I am stuck on this problem. I can reach the correct answer with the quadratic formula, but not with the method suggested (completing the square). Thanks in advance.

The problem is:
$$2x^2+8x+1=0$$

This is what I tried:
$$2x^2+8x=-1$$
$$2(x^2+4x)=-1$$
$$2(x^2+4x+4)=-1+8$$
$$2(x+2)^2=7$$
$$(x+2)^2=\frac{7}{2}$$
$$x=-2+\sqrt{\frac{7}{2}}$$

 

[courtrigrad]

$$2x^{2} + 8x + 1 = 0$$. First divide the equation by $$2$$. So we get: $$x^{2} + 4x + \frac{1}{2} = 0$$.

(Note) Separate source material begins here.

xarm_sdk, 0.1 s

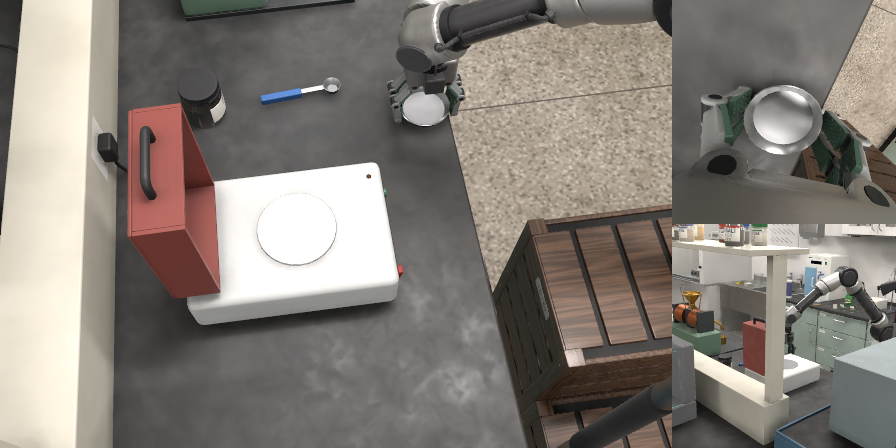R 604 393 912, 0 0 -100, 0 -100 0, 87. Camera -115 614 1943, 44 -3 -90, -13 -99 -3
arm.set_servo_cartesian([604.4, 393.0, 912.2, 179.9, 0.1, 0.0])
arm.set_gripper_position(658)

So $$x^{2} + 4x = -\frac{1}{2}$$.

$$x^{2} + 4x + 4 = \frac{7}{2}$$
$$(x+2)^{2} = \frac{7}{2}$$.
$$x+2 = \sqrt{\frac{7}{2}}$$.
$$x = \sqrt{\frac{7}{2}} -2$$.

 

[Black_Mamba]

Thanks for the quick reply, but the answer is supposed to end up being

$$x=-2+{\frac{\sqrt14}{2}}$$

 

[courtrigrad]

$$\sqrt{\frac{7}{2}} = \frac{\sqrt{7}}{\sqrt{2}}\frac{\sqrt{2}}{\sqrt{2}} = \frac{\sqrt{14}}{2}$$. It is the same answer. They just rationalized the denominator.

 

[Black_Mamba]

Ohh.. I see. Silly me. Thank you!